BTW, Jacob, you weren't alone bring taught to hand prep. They no longer seem to teach apprentices how to do that, but with my apprentices I have always made a point of teaching that, plus hand saw usage, etc before they get anywhere near a power tool. At school in the 1960s they attempted to teach me how to plane with a wooden plane. I just didn't get it (and TBH I now know that neither did the craft teacher). I gave up and switched to metalwork. At home, though, I was already reasonably proficient with a Bailey plane, dad having taught me, and my proficiency only changed when I started work and was taught properly how to use woodies, mainly moulding planes, though
Just remembered - we did have a a woody on our course back then it was 3/8" beading plane for finishing off the top of the box we made for our oil stone about week 2 or 3. Did lots of fitting of skirtings and architraves etc all by hand but it was with machine made stock, we didn't do any other moulding beyond the one box.
 
A wooden plane looks handy to have for the odd occasion.
Might have a go at making one someday, no question it's faster from what I've seen.
It appears that it can cope with twice the thickness shaving, and should
one work difficult timbers, a short plane isn't very nice on the wrists if work like that needs doing.

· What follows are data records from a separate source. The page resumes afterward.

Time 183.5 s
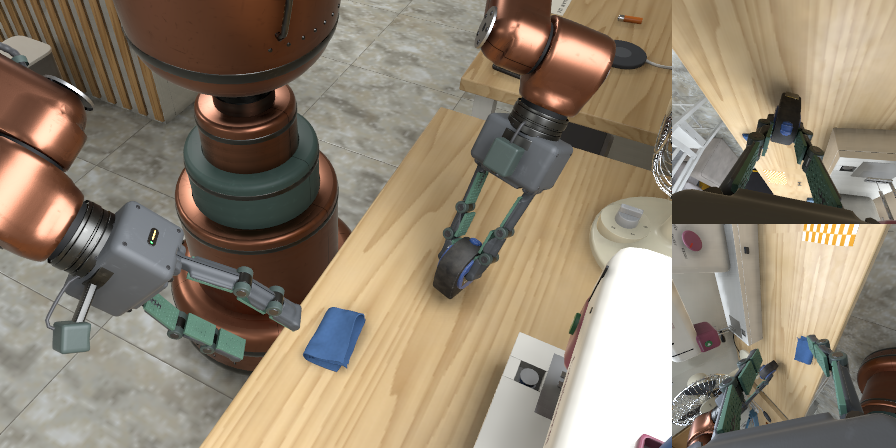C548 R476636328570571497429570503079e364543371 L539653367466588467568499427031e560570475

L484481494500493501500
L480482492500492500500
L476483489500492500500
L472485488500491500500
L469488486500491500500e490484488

Not a matter of how big of small the work is though, doing it more productively makes sense in the long run regardless what one does.
Interesting for the few who don't have a P/T.

Bench height may be another reason why we don't see too many of them nowadays, and from the little I've held one, it's not so nice on the back wrist on my bench height after a shaving.
You notice these things straight away if you have bone issues, and are wary of triggering off a flare up.